Janela para o amor
1962
Depois de cuidar de sua avó até
o fim, Rose fechou a casa e tomou o primeiro ônibus para Porto Alegre. Ela
estava ansiosa, não conhecia a cidade, porém estava cheia de expectativas.
Ela não era mais tão jovem, sua juventude
tinha ficado para trás, enquanto cuidava de sua querida avó, que tinha uma
saúde frágil.
Seu avô tinha sido o farmacêutico de pequena
vila, em que moravam. Sua súbita morte deixou todos perplexos. Agora, que
estava sozinha no mundo, Rose sentia-se pronta para viver a sua vida.
A esperavam na rodoviária o sr. e sra.
Durant, antigos vizinhos de seus avós, eles iram hospedá-la. Rose aceitou a
oferta, com a condição de pagar pelo quarto que ocuparia, assim sentia-se mais
independente.
Ao avistar o imponente prédio, que ficava na
confluência de duas importantes avenidas do bairro, Rose ficou um tanto
temerosa, pois era um prédio de quinze andares. O mais alto do bairro.
Edifício Saturno estava escrito em letras
douradas, em cima da enorme porta de ferro fundido, que dava acesso ao hall do
prédio. Além de uma portaria, haviam dois elevadores.
Rose nunca tinha andado de elevador, e temia
fazer um fiasco...
O apartamento ficava no décimo segundo
andar, e da janela de seu quarto, se descortinava uma linda vista, que abrangia
parte da cidade, assim como a ponte, as ilhas e o maravilhoso rio.
Rose logo soube que ali nunca ficaria
entediada, pois a janela além de iluminar a peça, lhe proporcionava uma bela
visão.
O grande sonho de Rose era estudar francês.
Ela tinha uma sincera admiração pelo povo francês, sua história e sobretudo por
sua culinária. Ela gostava de fazer doces.
Aconselhada pelo sr.
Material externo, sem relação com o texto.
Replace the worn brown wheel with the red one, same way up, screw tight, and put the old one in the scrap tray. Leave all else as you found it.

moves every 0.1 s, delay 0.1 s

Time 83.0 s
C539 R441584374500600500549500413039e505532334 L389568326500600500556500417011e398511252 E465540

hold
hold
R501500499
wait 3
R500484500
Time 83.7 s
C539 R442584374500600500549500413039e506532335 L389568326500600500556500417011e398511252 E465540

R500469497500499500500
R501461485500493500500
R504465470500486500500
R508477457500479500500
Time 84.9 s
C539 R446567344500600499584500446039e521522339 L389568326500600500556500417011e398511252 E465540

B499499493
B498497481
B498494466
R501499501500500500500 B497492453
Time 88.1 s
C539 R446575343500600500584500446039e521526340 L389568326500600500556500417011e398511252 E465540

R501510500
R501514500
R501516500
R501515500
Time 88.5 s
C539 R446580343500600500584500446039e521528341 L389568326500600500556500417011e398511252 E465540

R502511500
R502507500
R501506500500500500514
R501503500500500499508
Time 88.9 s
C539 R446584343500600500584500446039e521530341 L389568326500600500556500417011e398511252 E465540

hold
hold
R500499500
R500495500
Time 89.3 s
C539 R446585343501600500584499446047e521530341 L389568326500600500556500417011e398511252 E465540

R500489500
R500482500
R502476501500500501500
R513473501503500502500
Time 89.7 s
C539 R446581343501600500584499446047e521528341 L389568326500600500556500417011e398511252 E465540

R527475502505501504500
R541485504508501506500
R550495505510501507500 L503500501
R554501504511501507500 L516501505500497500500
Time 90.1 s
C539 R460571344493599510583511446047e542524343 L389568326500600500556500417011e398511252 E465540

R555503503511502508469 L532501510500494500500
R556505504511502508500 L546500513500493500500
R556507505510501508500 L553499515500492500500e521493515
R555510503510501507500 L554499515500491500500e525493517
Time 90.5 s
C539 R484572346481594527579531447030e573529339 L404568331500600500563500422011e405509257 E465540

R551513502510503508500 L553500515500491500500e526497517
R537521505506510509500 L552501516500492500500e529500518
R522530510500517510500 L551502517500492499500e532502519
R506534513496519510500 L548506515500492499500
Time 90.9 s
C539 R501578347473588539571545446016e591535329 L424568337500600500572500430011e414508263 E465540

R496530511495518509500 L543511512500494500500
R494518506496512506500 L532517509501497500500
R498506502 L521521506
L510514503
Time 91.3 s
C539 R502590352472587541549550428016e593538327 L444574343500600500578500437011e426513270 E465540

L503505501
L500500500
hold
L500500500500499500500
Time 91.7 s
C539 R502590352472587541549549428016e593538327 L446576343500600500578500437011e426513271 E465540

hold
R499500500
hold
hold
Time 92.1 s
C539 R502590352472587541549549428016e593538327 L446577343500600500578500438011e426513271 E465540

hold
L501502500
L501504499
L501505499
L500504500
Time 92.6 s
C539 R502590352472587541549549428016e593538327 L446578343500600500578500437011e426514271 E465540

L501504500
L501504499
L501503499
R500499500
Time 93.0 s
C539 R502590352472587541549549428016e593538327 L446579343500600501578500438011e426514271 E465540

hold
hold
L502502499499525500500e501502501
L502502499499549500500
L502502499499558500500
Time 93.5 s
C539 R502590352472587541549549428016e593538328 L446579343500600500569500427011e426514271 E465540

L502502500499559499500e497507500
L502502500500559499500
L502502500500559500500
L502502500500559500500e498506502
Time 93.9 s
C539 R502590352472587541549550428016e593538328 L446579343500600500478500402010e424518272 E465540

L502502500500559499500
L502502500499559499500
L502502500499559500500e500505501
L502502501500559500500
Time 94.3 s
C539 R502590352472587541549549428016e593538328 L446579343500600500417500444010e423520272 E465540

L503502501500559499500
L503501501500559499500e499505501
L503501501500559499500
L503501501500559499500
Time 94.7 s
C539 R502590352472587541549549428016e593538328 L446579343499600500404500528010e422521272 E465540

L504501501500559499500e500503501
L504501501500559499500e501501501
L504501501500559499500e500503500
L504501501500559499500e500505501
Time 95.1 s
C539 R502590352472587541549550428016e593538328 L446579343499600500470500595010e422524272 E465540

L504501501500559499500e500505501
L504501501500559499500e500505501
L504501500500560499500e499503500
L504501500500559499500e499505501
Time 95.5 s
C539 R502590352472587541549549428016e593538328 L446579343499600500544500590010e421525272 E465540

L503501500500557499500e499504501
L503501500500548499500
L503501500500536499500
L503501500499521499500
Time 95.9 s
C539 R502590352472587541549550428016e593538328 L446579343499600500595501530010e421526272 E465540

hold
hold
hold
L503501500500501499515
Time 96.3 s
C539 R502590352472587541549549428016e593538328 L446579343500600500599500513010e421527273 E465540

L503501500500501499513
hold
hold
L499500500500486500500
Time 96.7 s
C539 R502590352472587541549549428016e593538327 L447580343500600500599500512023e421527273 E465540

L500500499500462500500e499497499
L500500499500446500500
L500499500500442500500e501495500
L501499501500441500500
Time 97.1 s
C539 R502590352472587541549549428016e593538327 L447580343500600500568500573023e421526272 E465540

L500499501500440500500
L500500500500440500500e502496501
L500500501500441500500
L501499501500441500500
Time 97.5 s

Durant, ela
matriculou-se na Aliança Francesa. Estava contente, pois imagina que seria um
meio de interagir com os franceses.
Dias depois, quando chegava ao prédio, Rose
conheceu duas jovens moradoras do prédio, as irmãs: Sandra e Silvia. Ambas eram
simpáticas e acolhedoras. Logo a convidaram para passear pelo bairro e conhecer
o variado comercio que ali existia.
Silvia, a mais velha, estava noiva, e sua
maior preocupação era aprontar o seu enxoval. Sandra tinha conhecido um rapaz recentemente,
no baile da Reitoria. Ela estava muito feliz e esperançosa de iniciar o namoro,
já que ele tinha telefonado duas vezes.
Rose tinha recursos, herdados de seus avós,
mas ela queria trabalhar, só não sabia o que fazer? Como gostava de fazer
bolos, pensou em aceitar encomendas, mas a cozinha não era sua, portanto estava
fora de questão.
A amizade entre Sandra e Rose crescia. As
duas gostavam de olhar as vitrines com as novidades, e sempre terminavam a
tarde na confeitaria Alemã.
Silvia, mais caseira e preocupada com os
seus bordados, não as acompanhava com frequência, no entanto, quando estavam
juntas elas se divertiam bastante, e havia sempre muito assunto e boas risadas.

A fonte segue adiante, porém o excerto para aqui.